И даже Татьян Татьяныч высказался в том смысле, что медикам ни за что не найти бы исполнительницу столь трудной роли, если бы не господин констапель Щенятьев.
Окрыленный похвалами артист взял ручку Степаниды, чтобы запечатлеть поцелуй, но та тотчас вырвала ее.
– Подите прочь! Может ли почитать себя мужчиною тот, кто добровольно на себя признаки слабого пола возлагает?
– Ах, надседаюсь я от смеха! – горестно воскликнул Щенятьев и затерялся в толпе.
Канунниковы уехали, раскланявшись, а баба Марьяна с Бяшей остались ждать, пока объявится их Федька с повозкой – по своему обычаю, он где-то пировал с лакеями.
Тогда вновь возник констапель Щенятьев, звякнул шпорами и предложил господину Киприанову отойти с ним для нескольких слов. Баба Марьяна взволновалась, но констапель заверил:
– Не питайте опасения! Даже сатисфакции, сиречь удовлетворения оскорбленных чувств, я от вас не стану требовать. Вы не шляхетного звания, увы! Однако выйдемте!
Он был расстроен – выронил треуголку, которую держал под локтем, стал ее отряхивать от пыли – вновь выронил. Усики его дрожали от обиды.

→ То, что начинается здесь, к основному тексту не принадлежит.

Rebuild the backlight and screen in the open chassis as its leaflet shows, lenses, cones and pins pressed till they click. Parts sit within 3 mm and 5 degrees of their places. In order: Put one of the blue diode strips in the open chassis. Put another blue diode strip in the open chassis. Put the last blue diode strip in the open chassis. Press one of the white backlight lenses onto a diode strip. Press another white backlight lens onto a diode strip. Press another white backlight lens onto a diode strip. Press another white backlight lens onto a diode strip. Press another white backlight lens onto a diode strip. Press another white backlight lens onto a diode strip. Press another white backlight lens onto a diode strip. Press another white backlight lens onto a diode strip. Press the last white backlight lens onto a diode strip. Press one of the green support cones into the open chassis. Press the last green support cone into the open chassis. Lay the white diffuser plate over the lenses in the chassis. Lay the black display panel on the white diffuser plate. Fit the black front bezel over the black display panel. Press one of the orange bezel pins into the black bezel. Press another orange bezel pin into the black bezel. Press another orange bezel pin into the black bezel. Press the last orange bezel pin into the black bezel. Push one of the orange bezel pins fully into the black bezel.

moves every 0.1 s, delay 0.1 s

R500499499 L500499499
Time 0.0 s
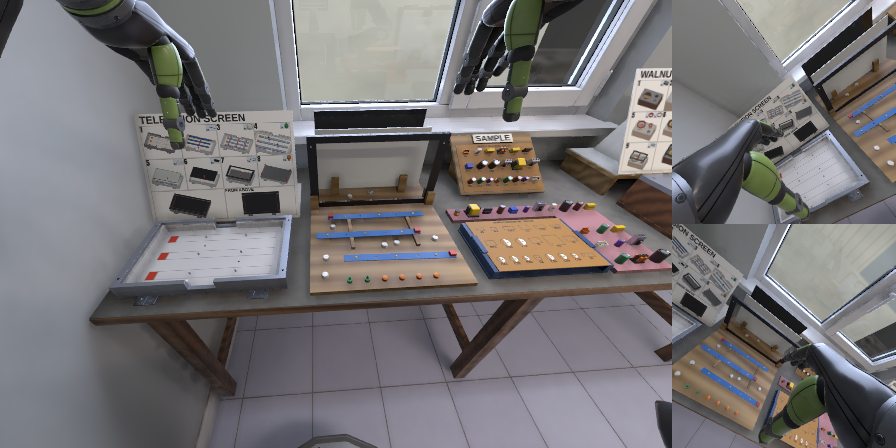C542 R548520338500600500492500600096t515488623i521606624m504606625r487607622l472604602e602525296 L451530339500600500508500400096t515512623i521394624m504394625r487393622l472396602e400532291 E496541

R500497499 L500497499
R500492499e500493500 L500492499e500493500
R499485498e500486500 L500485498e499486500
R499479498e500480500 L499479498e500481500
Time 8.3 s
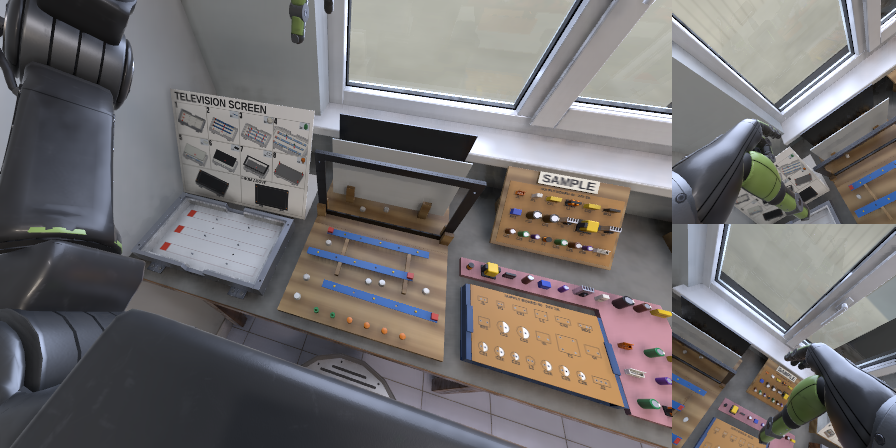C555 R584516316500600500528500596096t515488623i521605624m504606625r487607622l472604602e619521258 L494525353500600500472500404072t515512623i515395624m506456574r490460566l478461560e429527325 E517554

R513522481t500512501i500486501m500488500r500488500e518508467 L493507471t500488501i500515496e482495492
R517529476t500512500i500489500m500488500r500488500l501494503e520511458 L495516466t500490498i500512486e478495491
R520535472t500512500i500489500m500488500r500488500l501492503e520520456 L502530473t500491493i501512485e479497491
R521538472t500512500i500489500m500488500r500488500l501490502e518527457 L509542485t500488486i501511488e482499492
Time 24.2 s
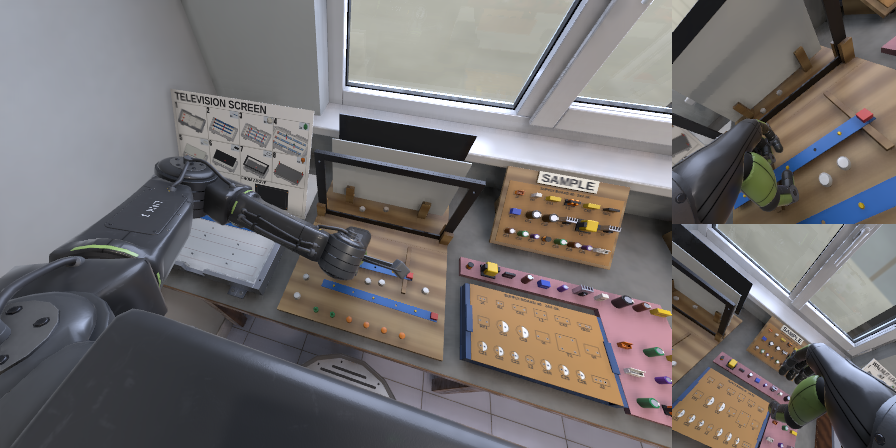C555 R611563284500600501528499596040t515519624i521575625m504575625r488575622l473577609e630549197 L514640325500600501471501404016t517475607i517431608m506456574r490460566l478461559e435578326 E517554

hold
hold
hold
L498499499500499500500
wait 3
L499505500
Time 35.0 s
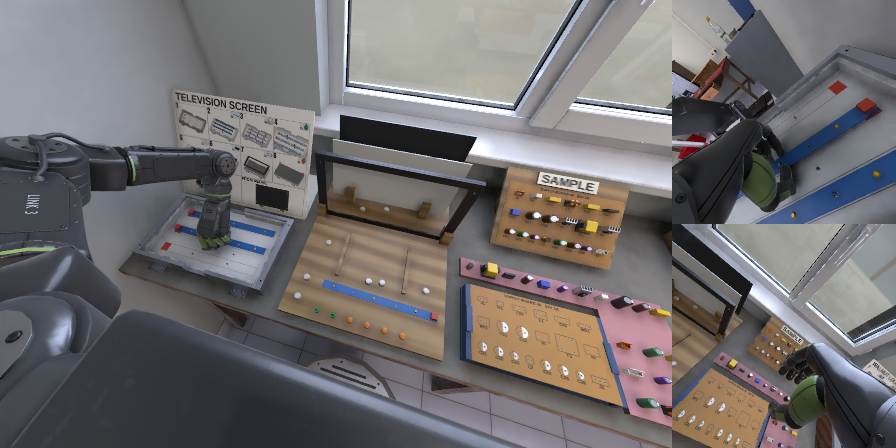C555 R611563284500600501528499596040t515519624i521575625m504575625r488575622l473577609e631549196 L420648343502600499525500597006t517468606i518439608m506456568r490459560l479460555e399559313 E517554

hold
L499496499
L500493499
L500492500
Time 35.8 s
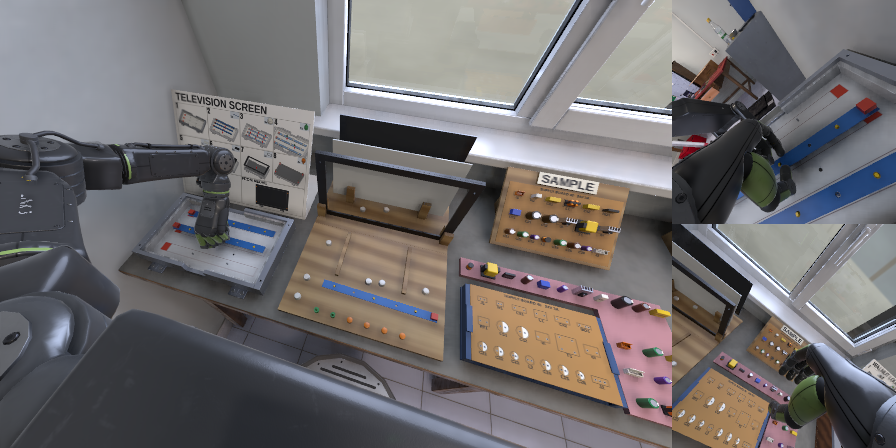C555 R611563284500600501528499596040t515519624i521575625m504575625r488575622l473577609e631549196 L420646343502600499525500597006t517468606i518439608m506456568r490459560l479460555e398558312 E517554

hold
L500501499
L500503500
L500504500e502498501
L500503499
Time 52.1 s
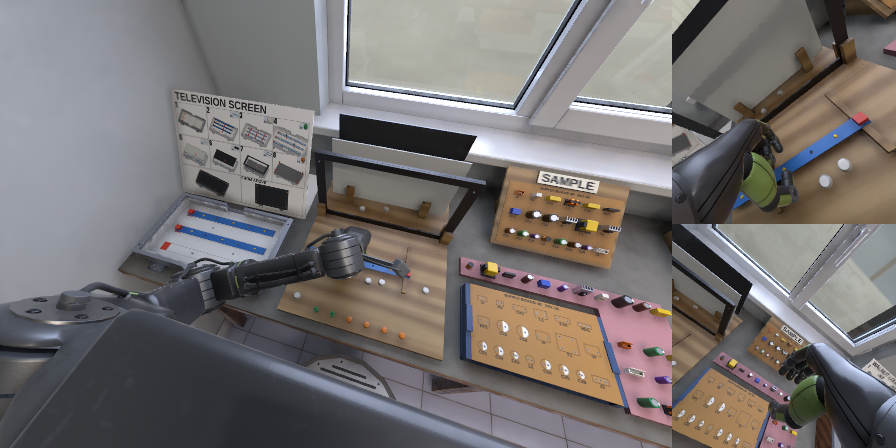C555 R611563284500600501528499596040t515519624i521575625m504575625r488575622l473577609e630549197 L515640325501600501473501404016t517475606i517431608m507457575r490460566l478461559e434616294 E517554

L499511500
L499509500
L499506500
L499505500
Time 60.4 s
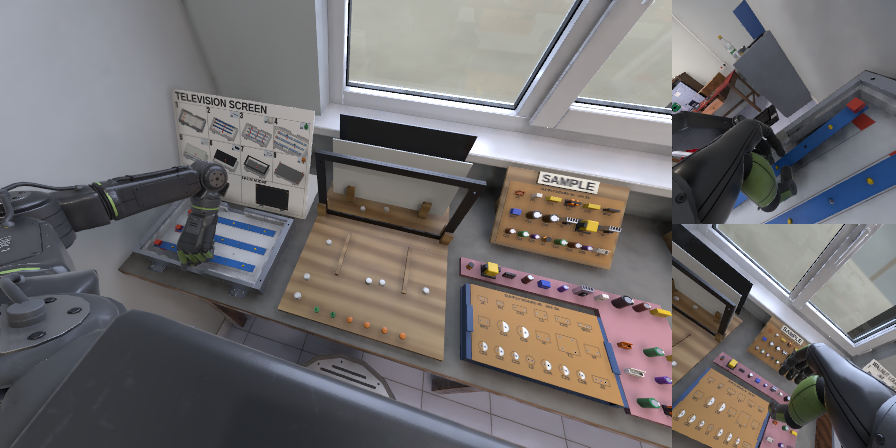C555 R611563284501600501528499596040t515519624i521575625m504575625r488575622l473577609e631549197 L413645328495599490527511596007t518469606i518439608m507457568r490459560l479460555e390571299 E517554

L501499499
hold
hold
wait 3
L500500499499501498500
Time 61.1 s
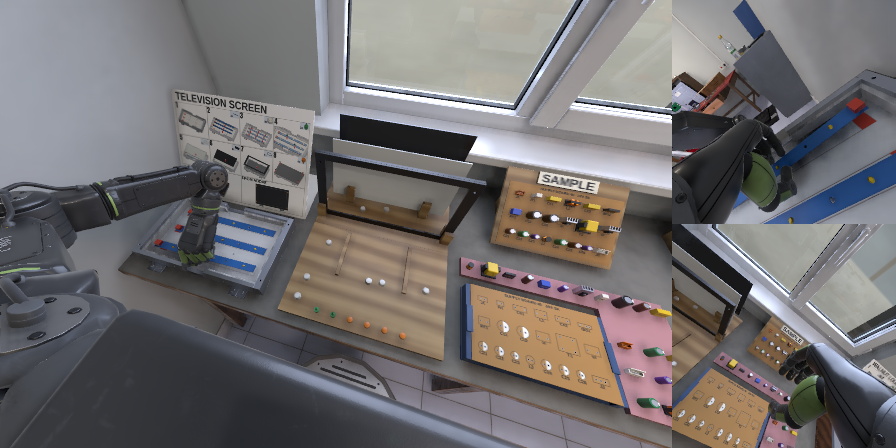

– Милостивый государь! – обратился он к Бяше, когда они отошли. – Давайте с вами трактамент[172] заключим… Откажитесь вы от Степаниды, она вам не пара. Что вы за это возьмете – денег?
Бяша помотал головой и постарался объяснить Щенятьеву, что он, Бяша, здесь ни при чем – и почему именно так – и у Щенятьева нет оснований для ревности.
– Я ведал сие, – сказал Щенятьев, еще недоверчиво всматриваясь в лицо Бяши. – Желал лишь от вас удостоверение получить.
Радость от услышанного, однако, его распирала, он просто не знал, как лучше выразить свою признательность Бяше. Придвинулся к нему, оглянулся и сказал тихо:
– Мне вестима и ваша беда… Желаете ли, я помогу нам девку сию… простите – сию мадемуазель, вызволить из Преображенского, а?
Он приосанился, подкрутил ус.
– Я могу!
ГЛАВА ШЕСТАЯ. Человек божий, покрыт рогожей
В начале Пятницкой улицы, где надо съезжать с бревенчатого Балчуга на глинистый скос набережной, где возле фартины с жестяным мужиком, бьющимся на ветру, стоят понурые лошадки, там стучит-гремит своими станками царева швальня – Суконный двор. Если же прислушаться, то в предосенней теплой тишине, когда уже птицы не щебечут и кузнечики не трескотят, из каждого двора слышится приглушенный рокот и снованье.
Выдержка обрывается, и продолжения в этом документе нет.